People in Fort Chipewyan appreciate straight talk. That’s something I quickly learned when I visited the small northern Alberta community for a reporting assignment in July. The people of Fort Chip — who are mostly Chipewyan, Mikisew Cree and Metis — have been lied to again and again since European fur traders first showed up there in the late 18th century. For many years, an imposing residential school loomed over the community. And now Fort Chip has the misfortune of being downstream from one of the largest industrial projects in the world.
It’s an unfortunate circumstance. John O’Connor, the community’s longtime doctor, has warned that he’s seeing high levels of cancer and other diseases in Fort Chip’s population of about 900. And with his warnings, he’s asked a very simple question: why? To answer this important question, O’Connor has requested a comprehensive health study.
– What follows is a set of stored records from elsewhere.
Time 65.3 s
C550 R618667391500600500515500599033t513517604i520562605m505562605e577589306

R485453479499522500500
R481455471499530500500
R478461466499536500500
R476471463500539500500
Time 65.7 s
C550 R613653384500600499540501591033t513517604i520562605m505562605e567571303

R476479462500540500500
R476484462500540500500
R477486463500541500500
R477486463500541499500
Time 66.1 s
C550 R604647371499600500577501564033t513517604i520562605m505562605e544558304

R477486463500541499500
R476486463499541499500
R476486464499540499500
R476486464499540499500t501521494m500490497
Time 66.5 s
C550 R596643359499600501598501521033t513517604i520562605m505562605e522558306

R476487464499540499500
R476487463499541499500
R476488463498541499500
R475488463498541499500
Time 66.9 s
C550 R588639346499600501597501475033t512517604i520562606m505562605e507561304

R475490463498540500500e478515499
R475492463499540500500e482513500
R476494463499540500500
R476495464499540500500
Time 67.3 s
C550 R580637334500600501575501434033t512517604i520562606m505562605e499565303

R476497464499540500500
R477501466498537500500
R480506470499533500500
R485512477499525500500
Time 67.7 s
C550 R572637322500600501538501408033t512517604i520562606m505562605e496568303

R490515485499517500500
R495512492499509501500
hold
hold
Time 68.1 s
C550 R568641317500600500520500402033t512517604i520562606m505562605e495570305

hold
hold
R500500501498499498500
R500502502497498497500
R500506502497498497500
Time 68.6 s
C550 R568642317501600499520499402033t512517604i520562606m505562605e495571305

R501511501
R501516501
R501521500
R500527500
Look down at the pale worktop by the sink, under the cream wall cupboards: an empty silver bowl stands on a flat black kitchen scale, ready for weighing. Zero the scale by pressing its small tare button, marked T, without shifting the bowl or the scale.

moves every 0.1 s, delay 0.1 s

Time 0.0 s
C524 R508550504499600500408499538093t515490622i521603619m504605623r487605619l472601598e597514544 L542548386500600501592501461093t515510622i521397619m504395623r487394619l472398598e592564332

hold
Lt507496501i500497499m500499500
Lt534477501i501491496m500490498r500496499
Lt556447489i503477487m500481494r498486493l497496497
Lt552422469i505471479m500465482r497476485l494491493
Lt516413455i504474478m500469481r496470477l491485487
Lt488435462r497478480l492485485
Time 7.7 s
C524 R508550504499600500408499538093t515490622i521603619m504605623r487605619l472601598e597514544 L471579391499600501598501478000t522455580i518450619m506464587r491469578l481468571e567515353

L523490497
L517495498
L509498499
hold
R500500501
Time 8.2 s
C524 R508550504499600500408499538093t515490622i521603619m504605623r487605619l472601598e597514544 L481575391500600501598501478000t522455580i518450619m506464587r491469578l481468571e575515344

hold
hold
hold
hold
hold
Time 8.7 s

Seems like a good idea.
Yet both the provincial and federal health departments have steadfastly refused to do a study — even though, in 2004, Health Canada accepted an Alberta Energy and Utilities Board (EUB) recommendation to do such a study. Health Canada now says a study would be outside its jurisdiction. Alberta Health and Wellness, meanwhile, did a hasty statistical analysis of cancer deaths in the community last year, but Fort Chip residents regard the resulting six-page report as a joke. (The analysis concluded there was no problem in Fort Chip.) Alberta Health says the analysis is all that was needed.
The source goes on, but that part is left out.